On january 1, year 1, raven limo service, inc. Paid $64,000 cash to purchase a limousine. The limo was expected to have a six year useful life and a $10,000 salvage value. On january 1, year 5 the limo was sold for $30,000 cash. Assuming raven uses straight-line depreciation, the company would recognize a.

Respuesta :

The company would recognize a $2,000 gain.

Solution:

Depreciation expense per year = (Cost of the asset - Salvage value) ÷ Useful life

Depreciation expense per year = ($64,000 Cost - $10,000 Salvage) ÷ 6 Year life = $9,000

Accumulated depreciation on January 1, Year 5 = $9,000 per year × 4 years = $36,000

Book value = $64,000 Cost - $36,000 Accumulated depreciation = $28,000

Gain on sale = $30,000 Sales price - $28,000 Book value = $2,000)

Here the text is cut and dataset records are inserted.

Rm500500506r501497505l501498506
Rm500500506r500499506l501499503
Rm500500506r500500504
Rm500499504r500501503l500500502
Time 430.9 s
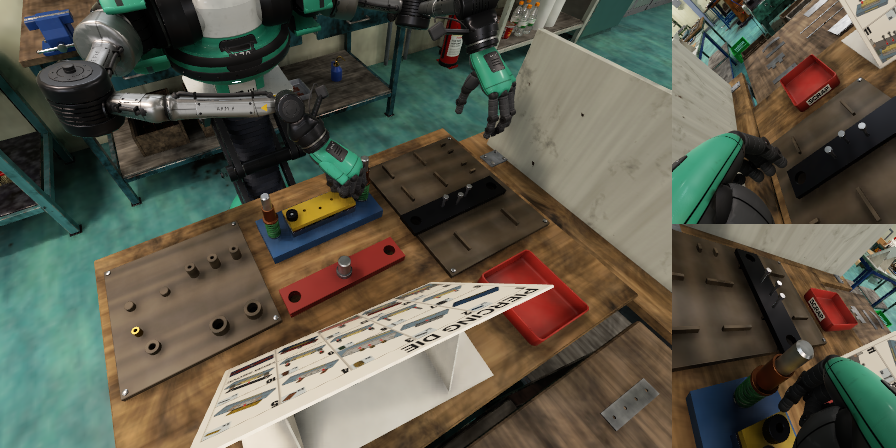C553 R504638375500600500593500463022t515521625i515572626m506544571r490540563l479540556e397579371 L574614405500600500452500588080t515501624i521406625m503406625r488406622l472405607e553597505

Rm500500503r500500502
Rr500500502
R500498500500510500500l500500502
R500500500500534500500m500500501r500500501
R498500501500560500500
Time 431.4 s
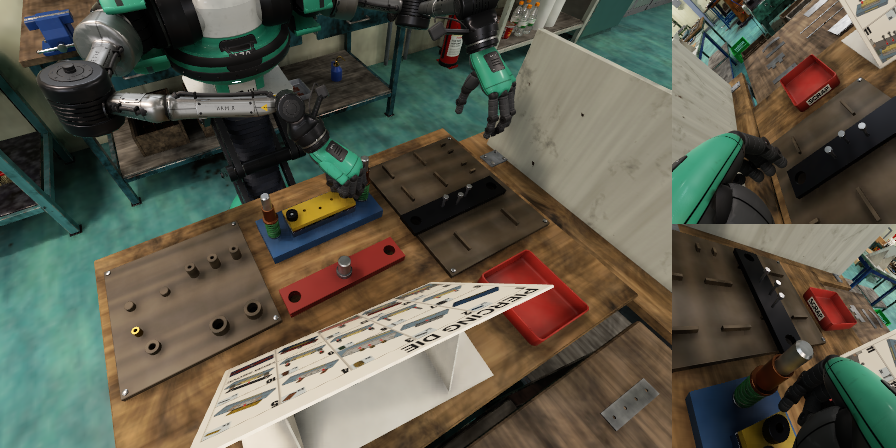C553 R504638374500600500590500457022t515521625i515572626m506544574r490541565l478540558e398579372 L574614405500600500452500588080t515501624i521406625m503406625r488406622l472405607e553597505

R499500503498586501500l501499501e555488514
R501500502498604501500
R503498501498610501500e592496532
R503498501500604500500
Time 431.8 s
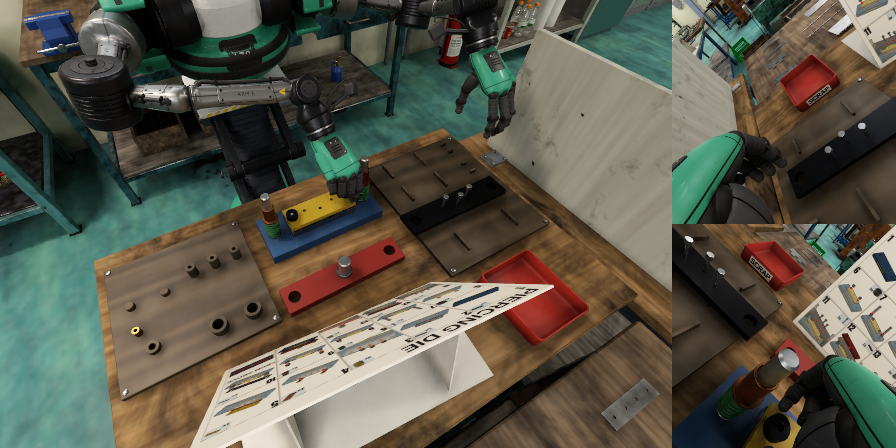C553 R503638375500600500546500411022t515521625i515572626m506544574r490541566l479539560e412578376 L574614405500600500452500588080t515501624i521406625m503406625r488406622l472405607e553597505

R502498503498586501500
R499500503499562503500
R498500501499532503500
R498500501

What is Depreciation expense?

  • Depreciation is an accounting technique that distributes an asset's cost over the course of its useful life.
  • The cost of an asset that has been depreciated for a particular period, or period, is known as depreciation expense, and it indicates how much of the asset's worth was used up in that year.
  • The total amount of depreciation expense that has been assigned for an asset since it was first used is known as accumulated depreciation.
  • Depreciation expense is recorded as a non-cash expense on the income statement, which lowers the company's net profits.
  • The balance sheet's counter asset account records accumulated depreciation, which lowers the reported gross value of fixed assets.